Marketing Made Difficult

Are you seeking a one-off hit or a long term relationship from customers with your marketing?

Values is a widely used term but the most successful businesses know that having values and living them is a way to build loyalty with customers. That process starts with marketing that should not make purchasing from your company difficult.

In business, you have very little if you do not have any sales, and your sales occur in the space made by your marketing - however extensive, informal, strategic or accidental that marketing is. Yet it never ceases to shock me at how poor many businesses are at marketing their services or products.

Just this week I received an invitation from a national supermarket to try their online store. To entice me the vouchers had in big bold letters '£6 off a £30 shop'. Not bad I thought; 20% off sounds good; they have some very nice things in that supermarket that are usually out of my price bracket.

My wife, though, is the wise one, "Are you sure?" she asked me.

I replied with an enthusiastic, "Yes!" I was looking at the vouchers and it definitely said '£6 off a £30 shop.' To be doubly sure I squinted my eyes and began to read the very, very small print on the voucher. Isaw the words, 'Only one voucher per transaction,' that is fair enough I thought using all three at once would be cheeky. Ah, but then the problem appeared as I read further, 'Minimum online spend £60.00.' So now my 20% off has become 10% and there is no actual way of getting £6 off a £30 shop. In fact as a potential customer I've just discovered that the offer never existed as they had presented it. 

This, as all consumers know, triggers no feelings of affection for the compney in question. At best they have been foolhardy, probably in reality a little sneaky and at worst (in my personal view as the marketing 'target') they lied to entice me to shop online. Whatever, the morality of their actions, my next action was to bin the voucher and not spend any money with them. Not an effective way to spend their marketing budget.

That story highlights for me what is a big problem: How do we as consumers ever know if the marketing we're receiving is a bargain or baloney?

If doubt exists it affects how our marketing is received and how the customer judges potential values.

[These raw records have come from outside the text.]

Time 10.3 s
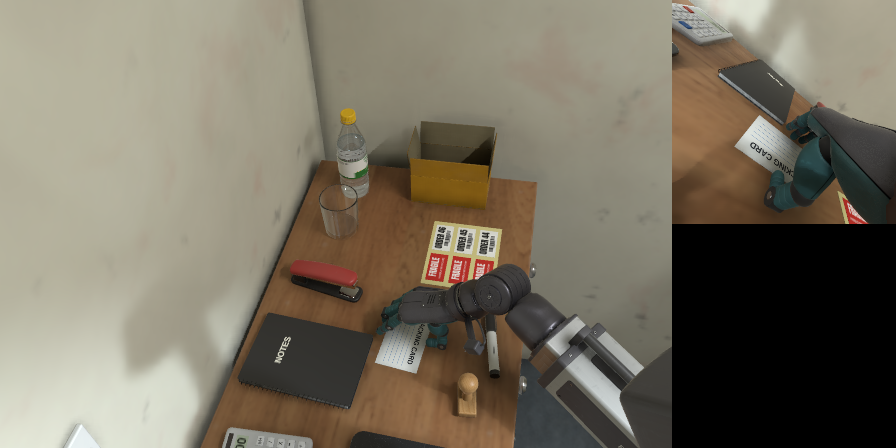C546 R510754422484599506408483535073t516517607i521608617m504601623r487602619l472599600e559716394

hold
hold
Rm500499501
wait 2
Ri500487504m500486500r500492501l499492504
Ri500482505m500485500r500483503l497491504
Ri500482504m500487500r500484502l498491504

For example, in the recent past my our team has won several tenders to deliver executive coaching to businesses in a city region. This meant that for certain small companies we could offer free coaching and training to help them grow. What surprised me is how often potential clients looked at us, when presented with the offer, like there muct be a catch. A few refused to believe us no matter what we said; as an owner of a values based business that response hurt.

However, what it also meant was that those companies that had gone before us and offered something at no cost to these potential clients had eroded trust by offering something that the customer could never really attain. The client had learnt to distrust the marketing message.

As a strategy for success, catching one time sales only and preventing future sales is not a successful approach. Marketing is not about getting new customers to make a purchase they will regret. In our modern world of 24-7 communications, customers have so much information and choice that they need to WANT to purchase from you. Many companies can sell once to someone and never again. However, to grow your business, one of the best most cost effective routes, is to expand your sales to existing customers. They should be people who already trust you and know your value.

So before you send out your next marketing message ask yourself, "Will it create a long term sale or a one time sale?" If it is just a one time sale you might find that customers choose to spend their money elsewhere for a very long time. To be successful you want current and future sales from customers and that requires building trust.